Defections of Bersatu MPs reveal PH’s weak electoral base

While the impression is that Anwar Ibrahim’s “unity government” is strong and popular, there are several signs that may indicate otherwise.

Murray Hunter

The recent orchestration of pledges of support by Bersatu MPs for the Anwar Ibrahim government suggests the “unity government” cannot ensure the majority it should have on paper.

Technically, Anwar has swelled his parliamentary support to 151 MPs (out of the 222 members of the Dewan Rakyat). However, this number could crumble under extraordinary circumstances, over some contentious situation or issue.

What is also most crucial is the potential electoral support for Pakatan Harapan (PH) and Umno who form the core part of the unity government.

Anwar has used his “spin doctors” to create the impression that the unity government is strong and popular. However, there are several signs that may indicate otherwise. The rest of this article looks at the myths promoted by the PH public relations machine, and the hidden threats to the unity government.

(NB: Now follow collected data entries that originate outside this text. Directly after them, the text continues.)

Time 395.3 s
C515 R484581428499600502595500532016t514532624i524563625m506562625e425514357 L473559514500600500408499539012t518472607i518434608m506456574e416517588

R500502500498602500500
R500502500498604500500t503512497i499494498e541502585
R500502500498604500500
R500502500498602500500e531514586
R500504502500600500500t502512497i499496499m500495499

Myth of a popular and loved PM

Many media opportunities were used to create the impression of Anwar as a loved and popular prime minister. There are events created for this purpose every week.

However, a search through social media shows a completely different story. Anwar Ibrahim may have 2.5 million followers on Facebook, but posts generate only 1-3 thousand likes. Many of the comments praising Anwar suspiciously come from accounts which are not complete, or appear to not be a real person.

Although Anwar has a hardcore loyal following, there is more mythology than reality regarding Anwar’s personal popularity. If that popularity had existed, PH would have most probably performed much better in the August state elections.

Erosion of voter support for PKR

In the 2022 general election, PH won 38% of the aggregate vote, losing a net 18 seats from the previous election. The 82 seats PH held in the new Parliament was far short of the 112 seats required of any coalition to form a government.

The coalition, and PKR in particular, has been losing support among the electorate over the last decade.

In 2013, PH (with PAS) won 50.88% of the aggregate vote. Without PAS, PKR and DAP combined won around 37% of the aggregate vote.

In the 2018 general election, the aggregate vote for PH (with the newly formed Amanah as partner) went up to 45.67%.

In 2022, PKR won only 15% of the national vote, or 31 seats. The vote-share was even lower than that of Umno, which won 16.43% of the aggregate vote.

PKR has much soul searching to do to remain electorally relevant in the long term, while DAP’s vote has remained solid over the last decade.

PM by grace of the King

The only reason Anwar is the prime minister today was the King’s goodwill in brokering a deal to form a “unity government”. It was Umno, the PH nemesis, which enabled the formation of a coalition.

Without royal intervention, Anwar would have most probably been the opposition leader.

Together, PH and Barisan Nasional received 60% of the aggregate vote, but gained only 112 of the 222 parliamentary seats. It was only the support of East Malaysian parties that gave the coalition any sense of stability.

Pakatan Harapan’s real policies

Some (apologists for PH) claim that the government is a unity government and not a reformist one and consequently, Anwar is not obliged to implement reformist policies.

This justification is wearing very thin with the traditional PH support base now.

On the whole, the government has been conservative, and has leaned towards Islam, steering further away from secularism. The unity government’s policy platform is no different from those of governments before it.

PH may not be able to rely upon its traditional support base at the next general election.

PH is not the natural government

The bottom line for PH is that it’s not the natural government of Malaysia. The performance of opposition coalition Perikatan Nasional at the recent state elections indicates that the natural government of Malaysia would be a Malay- Islamic centric one in the future.

The current government lacks policy, charisma, trust, and is unable to capture the hopes of voters. This suggests that the current orchestrated defections from Bersatu appears to be Anwar’s prime strategy for survival.